In late 2013, Huang took part in filming for MBC's celebrity diving program Splash!, but withdrew due to injuries, and the show was cancelled due to injuries to multiple other contestants.

He featured in two songs from Zhou Mi's album Rewind, which he penned the rap lyrics to; and appeared as a cast member of the Solomon Islands edition of the SBS reality television program Law of the Jungle in 2014. He left the show early due to a foot injury on a coral reef during filming and other scheduled commitments.

In June 2015, Huang set up a Chinese agency, 黄子韬Z.TAO Studio. On August 24, he filed a lawsuit against SM Entertainment to terminate his contract. Huang claimed the 10-year contract had unjust terms and said he lacks freedom due to the long contract period. However, the Supreme Court dismissed Huang's appeal on March 15, 2018. The exclusive contract between SM Entertainment and Huang was considered valid until his contract's conclusion in 2022.

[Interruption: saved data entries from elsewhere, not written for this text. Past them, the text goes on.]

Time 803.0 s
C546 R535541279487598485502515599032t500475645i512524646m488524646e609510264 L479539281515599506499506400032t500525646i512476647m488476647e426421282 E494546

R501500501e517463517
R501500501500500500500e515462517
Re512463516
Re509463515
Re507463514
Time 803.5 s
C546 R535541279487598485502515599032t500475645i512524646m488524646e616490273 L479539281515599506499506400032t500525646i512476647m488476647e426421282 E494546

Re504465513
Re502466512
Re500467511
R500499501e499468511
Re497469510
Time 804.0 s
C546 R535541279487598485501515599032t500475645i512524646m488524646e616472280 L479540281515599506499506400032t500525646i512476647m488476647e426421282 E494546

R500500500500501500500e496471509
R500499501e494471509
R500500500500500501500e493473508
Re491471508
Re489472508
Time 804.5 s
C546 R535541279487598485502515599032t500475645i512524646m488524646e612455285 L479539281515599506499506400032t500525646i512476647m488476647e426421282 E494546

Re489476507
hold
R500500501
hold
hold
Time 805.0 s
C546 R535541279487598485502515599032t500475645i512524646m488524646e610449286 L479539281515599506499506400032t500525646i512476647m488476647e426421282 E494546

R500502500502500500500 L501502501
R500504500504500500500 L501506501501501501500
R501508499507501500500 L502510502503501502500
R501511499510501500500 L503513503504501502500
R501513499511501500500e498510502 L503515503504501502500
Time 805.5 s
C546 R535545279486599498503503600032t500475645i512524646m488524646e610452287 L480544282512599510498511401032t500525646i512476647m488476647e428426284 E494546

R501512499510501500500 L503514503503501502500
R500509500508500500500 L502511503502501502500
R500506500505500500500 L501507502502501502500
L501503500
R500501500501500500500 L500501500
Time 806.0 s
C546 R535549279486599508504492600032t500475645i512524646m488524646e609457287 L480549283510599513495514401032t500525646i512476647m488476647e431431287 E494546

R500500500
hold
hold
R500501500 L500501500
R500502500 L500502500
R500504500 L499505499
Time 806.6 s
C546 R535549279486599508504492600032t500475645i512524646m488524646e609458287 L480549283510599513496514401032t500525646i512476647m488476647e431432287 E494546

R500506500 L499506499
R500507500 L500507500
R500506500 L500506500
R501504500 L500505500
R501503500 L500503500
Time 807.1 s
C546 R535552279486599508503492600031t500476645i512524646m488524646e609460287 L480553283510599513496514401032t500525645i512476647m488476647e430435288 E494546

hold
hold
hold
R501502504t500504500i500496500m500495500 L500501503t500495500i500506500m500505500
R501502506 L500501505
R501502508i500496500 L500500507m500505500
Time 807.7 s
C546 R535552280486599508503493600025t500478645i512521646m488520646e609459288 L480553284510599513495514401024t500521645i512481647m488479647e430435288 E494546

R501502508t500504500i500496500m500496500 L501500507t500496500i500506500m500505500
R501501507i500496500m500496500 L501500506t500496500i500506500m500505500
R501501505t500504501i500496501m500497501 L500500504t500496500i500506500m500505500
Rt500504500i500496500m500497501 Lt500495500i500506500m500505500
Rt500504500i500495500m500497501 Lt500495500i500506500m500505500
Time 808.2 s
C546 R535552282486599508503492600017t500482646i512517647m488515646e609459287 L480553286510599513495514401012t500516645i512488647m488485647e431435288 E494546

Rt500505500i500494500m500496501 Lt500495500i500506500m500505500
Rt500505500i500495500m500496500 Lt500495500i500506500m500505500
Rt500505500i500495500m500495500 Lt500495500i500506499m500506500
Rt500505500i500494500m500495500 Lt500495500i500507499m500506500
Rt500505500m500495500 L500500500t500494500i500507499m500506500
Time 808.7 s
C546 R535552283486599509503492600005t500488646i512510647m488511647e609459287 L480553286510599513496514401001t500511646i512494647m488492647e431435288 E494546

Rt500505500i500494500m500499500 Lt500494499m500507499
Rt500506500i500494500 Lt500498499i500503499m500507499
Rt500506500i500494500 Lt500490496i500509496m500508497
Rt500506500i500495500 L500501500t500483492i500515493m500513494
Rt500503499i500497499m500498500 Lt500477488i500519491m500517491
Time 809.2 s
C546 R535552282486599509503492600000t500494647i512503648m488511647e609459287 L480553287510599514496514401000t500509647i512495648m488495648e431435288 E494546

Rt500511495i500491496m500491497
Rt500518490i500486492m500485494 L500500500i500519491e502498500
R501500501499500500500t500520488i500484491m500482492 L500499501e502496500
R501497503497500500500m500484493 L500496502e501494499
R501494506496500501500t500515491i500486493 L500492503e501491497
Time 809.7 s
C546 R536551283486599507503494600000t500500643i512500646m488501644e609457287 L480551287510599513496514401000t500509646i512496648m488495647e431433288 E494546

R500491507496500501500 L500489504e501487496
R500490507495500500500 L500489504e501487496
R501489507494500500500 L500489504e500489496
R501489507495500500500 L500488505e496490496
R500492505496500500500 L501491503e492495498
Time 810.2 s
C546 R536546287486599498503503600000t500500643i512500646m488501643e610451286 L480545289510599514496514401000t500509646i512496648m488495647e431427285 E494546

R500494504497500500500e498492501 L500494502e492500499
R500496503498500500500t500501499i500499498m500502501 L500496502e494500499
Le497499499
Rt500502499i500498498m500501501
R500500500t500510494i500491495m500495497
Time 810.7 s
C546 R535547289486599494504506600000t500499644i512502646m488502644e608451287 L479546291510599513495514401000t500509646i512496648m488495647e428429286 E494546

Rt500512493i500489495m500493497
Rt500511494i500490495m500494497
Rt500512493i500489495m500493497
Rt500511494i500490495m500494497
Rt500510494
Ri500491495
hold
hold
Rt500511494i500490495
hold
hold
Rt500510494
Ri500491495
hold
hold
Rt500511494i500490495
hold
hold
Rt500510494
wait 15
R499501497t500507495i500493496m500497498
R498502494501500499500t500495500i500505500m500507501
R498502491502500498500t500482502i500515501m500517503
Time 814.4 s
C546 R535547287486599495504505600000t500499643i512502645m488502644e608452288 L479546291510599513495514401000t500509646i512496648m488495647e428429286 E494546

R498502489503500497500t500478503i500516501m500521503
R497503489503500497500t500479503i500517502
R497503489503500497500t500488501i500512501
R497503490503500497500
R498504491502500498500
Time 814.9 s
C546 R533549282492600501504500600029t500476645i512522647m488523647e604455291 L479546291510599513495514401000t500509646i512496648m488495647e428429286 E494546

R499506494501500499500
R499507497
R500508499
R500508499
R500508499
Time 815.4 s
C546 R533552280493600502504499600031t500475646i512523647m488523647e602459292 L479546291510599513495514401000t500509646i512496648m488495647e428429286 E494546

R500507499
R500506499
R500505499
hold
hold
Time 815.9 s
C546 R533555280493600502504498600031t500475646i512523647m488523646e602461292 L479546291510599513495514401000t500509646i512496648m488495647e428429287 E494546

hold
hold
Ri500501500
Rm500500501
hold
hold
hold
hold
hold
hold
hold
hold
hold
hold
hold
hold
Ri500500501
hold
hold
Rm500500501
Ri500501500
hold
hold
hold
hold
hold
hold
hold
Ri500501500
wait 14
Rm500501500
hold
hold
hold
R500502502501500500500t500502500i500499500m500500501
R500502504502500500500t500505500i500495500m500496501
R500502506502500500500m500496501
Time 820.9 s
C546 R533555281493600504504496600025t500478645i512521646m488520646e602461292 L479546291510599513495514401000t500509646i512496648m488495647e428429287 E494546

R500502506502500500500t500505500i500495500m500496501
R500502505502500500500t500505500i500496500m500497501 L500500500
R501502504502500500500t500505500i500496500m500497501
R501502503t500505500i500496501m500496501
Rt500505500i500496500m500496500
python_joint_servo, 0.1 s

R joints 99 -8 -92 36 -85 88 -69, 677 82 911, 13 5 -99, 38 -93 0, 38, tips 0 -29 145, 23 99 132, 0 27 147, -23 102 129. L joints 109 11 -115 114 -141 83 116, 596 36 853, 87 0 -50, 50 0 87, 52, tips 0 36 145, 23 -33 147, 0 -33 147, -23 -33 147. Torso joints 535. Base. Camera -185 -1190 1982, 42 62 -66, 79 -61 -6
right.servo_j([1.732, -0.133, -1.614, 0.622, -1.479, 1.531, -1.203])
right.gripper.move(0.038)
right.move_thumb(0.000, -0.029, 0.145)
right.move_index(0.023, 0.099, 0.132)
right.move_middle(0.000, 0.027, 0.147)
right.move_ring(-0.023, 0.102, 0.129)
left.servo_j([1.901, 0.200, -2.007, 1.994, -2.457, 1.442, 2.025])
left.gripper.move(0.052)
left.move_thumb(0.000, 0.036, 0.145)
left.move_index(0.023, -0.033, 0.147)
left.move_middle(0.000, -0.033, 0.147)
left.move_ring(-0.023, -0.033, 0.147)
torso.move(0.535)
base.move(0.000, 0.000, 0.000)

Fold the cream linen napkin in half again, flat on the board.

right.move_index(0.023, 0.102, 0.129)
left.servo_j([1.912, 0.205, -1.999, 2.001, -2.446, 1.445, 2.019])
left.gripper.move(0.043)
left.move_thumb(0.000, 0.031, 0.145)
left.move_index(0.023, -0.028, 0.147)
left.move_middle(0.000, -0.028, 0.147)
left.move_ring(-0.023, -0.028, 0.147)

In China, SM Entertainment filed a lawsuit against Huang regarding his solo activities. Chinese courts ruled that Huang was entitled to use his name and image for solo activities in China, and dismissed the lawsuit.

=== 2015–present: Solo career and mainstream popularity ===
On July 23, 2015, Huang made his solo debut with a digital EP titled TAO, which sold 670,000 digital copies in its first week. The album was followed up with a second EP, Z.TAO, which was released for free on August 19 with the title track "Crown". The music video for "Crown" was presented in the style of a 7-minute short film, directed by Nick Lentz and featuring Jessica Gomes. Huang performed the stunts and martial arts sequences for the action scenes in the music video. Huang held his first solo concert Z.TAO Mini Concert at the Beijing Exhibition Center Theater on August 23, as part of a benefit concert for those affected by the Tianjin explosions.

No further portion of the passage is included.